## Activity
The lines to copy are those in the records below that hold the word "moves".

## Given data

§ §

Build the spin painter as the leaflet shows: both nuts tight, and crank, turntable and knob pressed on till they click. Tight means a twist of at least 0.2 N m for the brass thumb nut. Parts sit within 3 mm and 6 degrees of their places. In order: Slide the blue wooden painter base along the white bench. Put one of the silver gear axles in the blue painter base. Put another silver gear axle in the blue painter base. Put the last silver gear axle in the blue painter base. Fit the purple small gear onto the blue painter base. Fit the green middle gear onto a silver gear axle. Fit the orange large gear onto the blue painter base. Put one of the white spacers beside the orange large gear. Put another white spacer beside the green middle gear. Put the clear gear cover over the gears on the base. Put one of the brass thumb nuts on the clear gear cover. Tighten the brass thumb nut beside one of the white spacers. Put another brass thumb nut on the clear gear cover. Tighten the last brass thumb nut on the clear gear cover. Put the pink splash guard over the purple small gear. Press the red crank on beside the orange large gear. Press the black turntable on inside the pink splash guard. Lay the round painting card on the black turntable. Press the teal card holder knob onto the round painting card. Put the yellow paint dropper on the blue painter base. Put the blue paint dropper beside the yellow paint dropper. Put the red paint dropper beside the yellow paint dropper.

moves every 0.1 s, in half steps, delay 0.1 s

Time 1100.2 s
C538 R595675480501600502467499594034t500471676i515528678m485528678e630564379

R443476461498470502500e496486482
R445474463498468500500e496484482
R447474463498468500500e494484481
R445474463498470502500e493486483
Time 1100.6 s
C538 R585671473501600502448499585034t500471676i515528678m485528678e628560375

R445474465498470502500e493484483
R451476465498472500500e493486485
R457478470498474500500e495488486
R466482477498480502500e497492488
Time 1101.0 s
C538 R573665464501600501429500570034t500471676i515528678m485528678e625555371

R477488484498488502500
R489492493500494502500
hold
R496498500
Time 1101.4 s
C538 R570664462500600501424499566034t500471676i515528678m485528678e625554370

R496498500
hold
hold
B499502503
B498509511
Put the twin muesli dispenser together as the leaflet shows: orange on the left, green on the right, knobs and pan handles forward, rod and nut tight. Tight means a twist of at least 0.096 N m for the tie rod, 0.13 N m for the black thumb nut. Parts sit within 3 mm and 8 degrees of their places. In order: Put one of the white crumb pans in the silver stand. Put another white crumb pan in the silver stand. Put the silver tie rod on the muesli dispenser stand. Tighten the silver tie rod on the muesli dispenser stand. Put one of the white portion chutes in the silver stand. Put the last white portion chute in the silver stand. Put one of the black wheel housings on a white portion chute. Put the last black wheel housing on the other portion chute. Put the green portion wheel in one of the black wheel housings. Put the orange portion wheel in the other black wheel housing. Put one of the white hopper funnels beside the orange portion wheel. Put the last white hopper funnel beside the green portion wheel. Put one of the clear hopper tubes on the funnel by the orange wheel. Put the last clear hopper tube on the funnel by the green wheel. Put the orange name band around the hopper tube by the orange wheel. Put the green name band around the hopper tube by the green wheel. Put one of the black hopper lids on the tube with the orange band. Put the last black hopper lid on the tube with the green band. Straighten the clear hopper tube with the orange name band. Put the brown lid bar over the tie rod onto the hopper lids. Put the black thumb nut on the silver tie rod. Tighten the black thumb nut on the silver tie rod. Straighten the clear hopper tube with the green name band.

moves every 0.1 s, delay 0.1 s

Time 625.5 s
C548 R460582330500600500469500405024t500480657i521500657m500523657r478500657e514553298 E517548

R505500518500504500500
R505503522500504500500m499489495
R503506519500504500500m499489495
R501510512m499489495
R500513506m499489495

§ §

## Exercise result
moves every 0.1 s, in half steps, delay 0.1 s
moves every 0.1 s, delay 0.1 s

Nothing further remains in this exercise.